DOE NEEDS YOUR U COMMENTS: The Energy Department is putting together a new secretarial determination on the management of federal “excess” uranium stocks, and the 20-day window for public comments opens today. DOE has stocks of uranium in excess of what is currently needed for national security purposes, and since the material is worth quite a bit of cash, the agency barters it for services such as the cleanup work at shuttered uranium processing plants.
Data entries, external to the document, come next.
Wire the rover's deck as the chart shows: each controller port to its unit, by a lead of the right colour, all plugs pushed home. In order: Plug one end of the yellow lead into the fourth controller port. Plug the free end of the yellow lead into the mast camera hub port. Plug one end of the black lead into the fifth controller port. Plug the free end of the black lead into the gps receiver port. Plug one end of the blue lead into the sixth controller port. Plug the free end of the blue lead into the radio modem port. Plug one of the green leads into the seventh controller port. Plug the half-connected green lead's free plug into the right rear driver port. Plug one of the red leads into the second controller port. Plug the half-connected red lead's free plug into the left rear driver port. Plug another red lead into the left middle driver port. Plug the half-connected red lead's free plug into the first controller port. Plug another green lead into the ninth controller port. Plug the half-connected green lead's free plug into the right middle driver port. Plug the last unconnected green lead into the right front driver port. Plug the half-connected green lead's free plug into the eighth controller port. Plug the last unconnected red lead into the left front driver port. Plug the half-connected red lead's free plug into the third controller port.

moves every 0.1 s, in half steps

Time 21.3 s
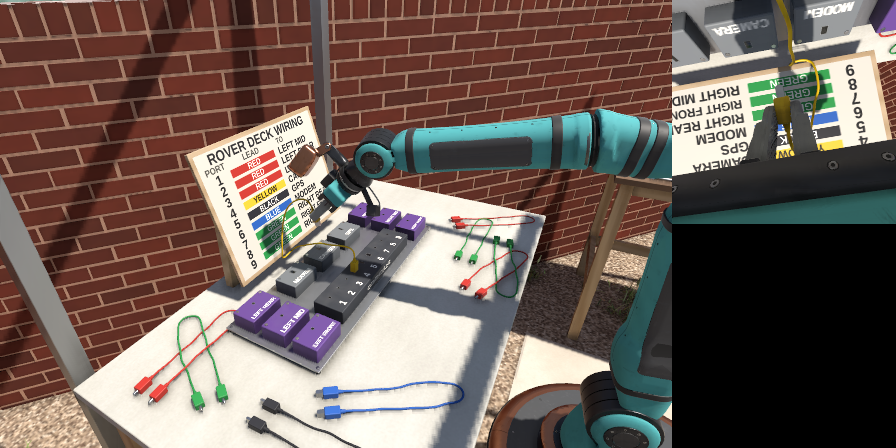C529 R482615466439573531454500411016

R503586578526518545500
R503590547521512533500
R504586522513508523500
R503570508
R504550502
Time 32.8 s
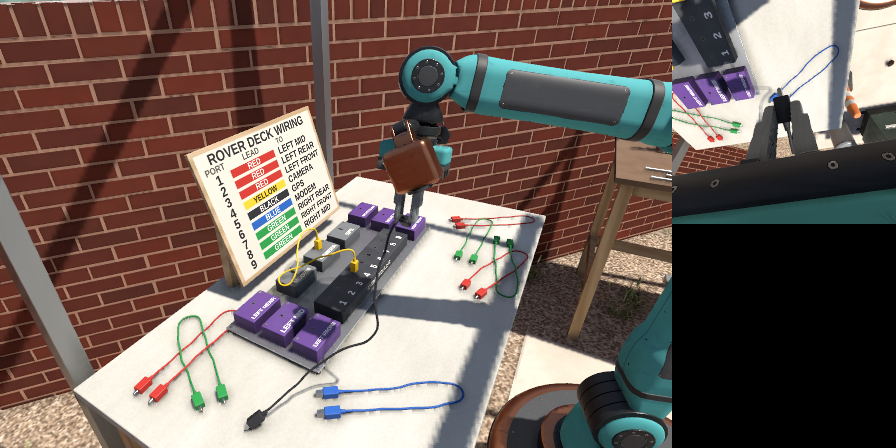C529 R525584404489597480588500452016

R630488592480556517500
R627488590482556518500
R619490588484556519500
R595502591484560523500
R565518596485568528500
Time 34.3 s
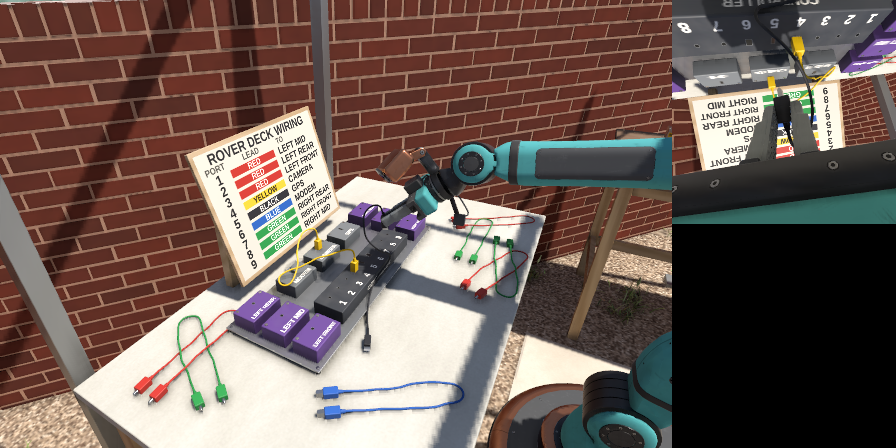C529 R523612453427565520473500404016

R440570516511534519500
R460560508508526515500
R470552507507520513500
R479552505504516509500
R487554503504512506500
But there are limits on such arrangements. Mainly, the exchanges should “not have an adverse material impact on the domestic uranium mining, conversion or enrichment industry.” The deals that DOE is trying to cut will release up to 17 percent of U.S. uranium and conversion needs over the next ten years. DOE has already collected comments from across the nuclear industry. The Federal Register notice: http://1.usa.gov/19x1Y4t

CENTRUS’ NEW TOP LOBBYIST: Jim Howe has been promoted to vice president of government relations for Centrus Energy Corp., taking over for John Neumann, who left earlier this month. Howe will spearhead Centrus’ advocacy efforts with Congress, the administration and state governments. He joined Centrus in July 2010 as the company’s government relations director after moving from the Department of Homeland Security, where he was deputy assistant secretary for legislative affairs, and the U.S. Coast Guard before that. (h/t POLITICO Influence)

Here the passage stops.